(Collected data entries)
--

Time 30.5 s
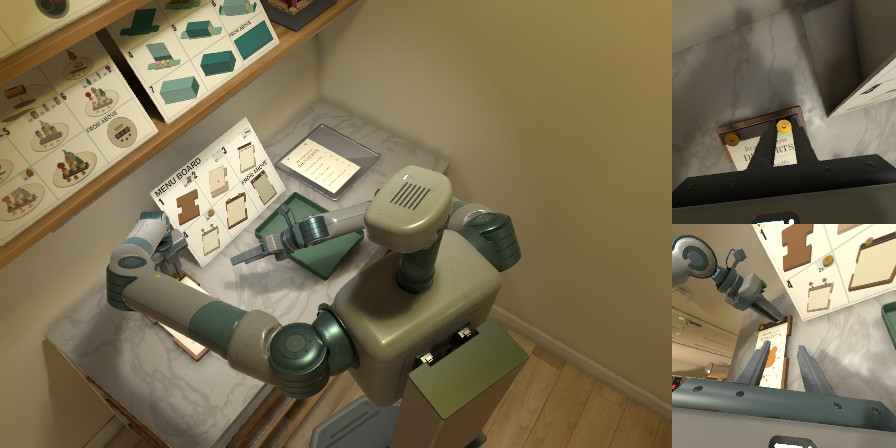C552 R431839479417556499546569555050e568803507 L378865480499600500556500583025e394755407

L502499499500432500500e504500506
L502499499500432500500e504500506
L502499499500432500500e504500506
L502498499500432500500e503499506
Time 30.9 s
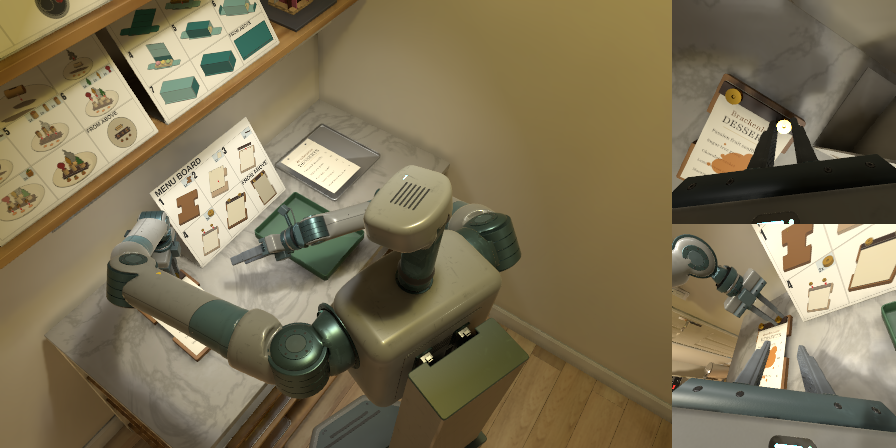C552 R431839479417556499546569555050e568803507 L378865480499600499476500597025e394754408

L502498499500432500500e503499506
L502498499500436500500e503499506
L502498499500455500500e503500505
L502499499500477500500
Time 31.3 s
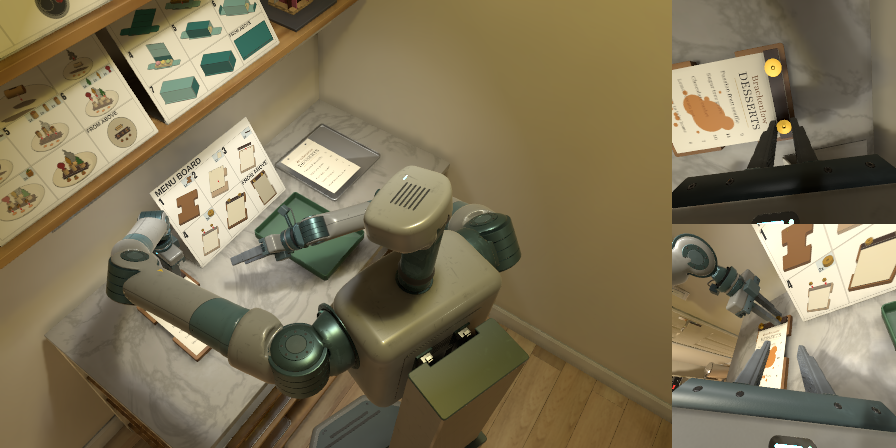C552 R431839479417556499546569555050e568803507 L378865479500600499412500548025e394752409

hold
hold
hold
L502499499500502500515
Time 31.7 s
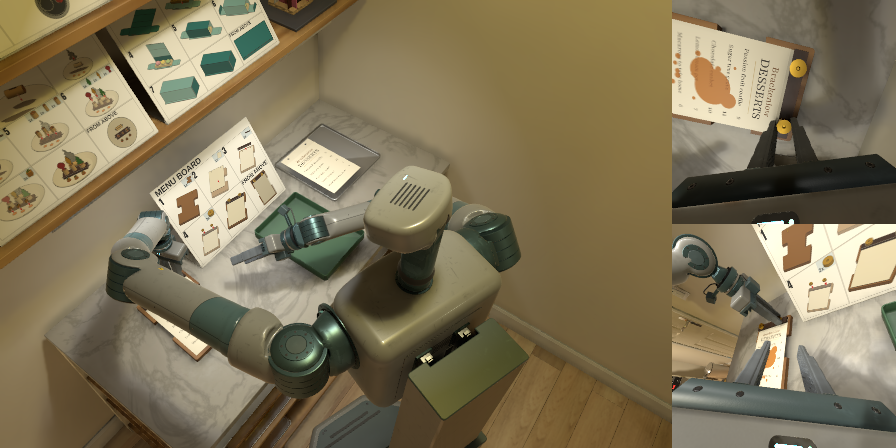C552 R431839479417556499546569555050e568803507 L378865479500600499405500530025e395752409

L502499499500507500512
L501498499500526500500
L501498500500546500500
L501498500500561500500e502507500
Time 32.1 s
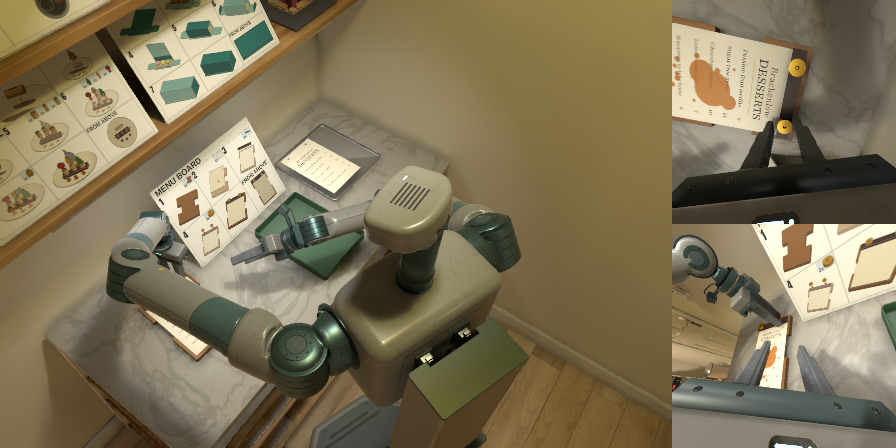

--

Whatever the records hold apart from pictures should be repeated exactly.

Time 30.5 s
C552 R431839479417556499546569555050e568803507 L378865480499600500556500583025e394755407

L502499499500432500500e504500506
L502499499500432500500e504500506
L502499499500432500500e504500506
L502498499500432500500e503499506
Time 30.9 s
C552 R431839479417556499546569555050e568803507 L378865480499600499476500597025e394754408

L502498499500432500500e503499506
L502498499500436500500e503499506
L502498499500455500500e503500505
L502499499500477500500
Time 31.3 s
C552 R431839479417556499546569555050e568803507 L378865479500600499412500548025e394752409

hold
hold
hold
L502499499500502500515
Time 31.7 s
C552 R431839479417556499546569555050e568803507 L378865479500600499405500530025e395752409

L502499499500507500512
L501498499500526500500
L501498500500546500500
L501498500500561500500e502507500
Time 32.1 s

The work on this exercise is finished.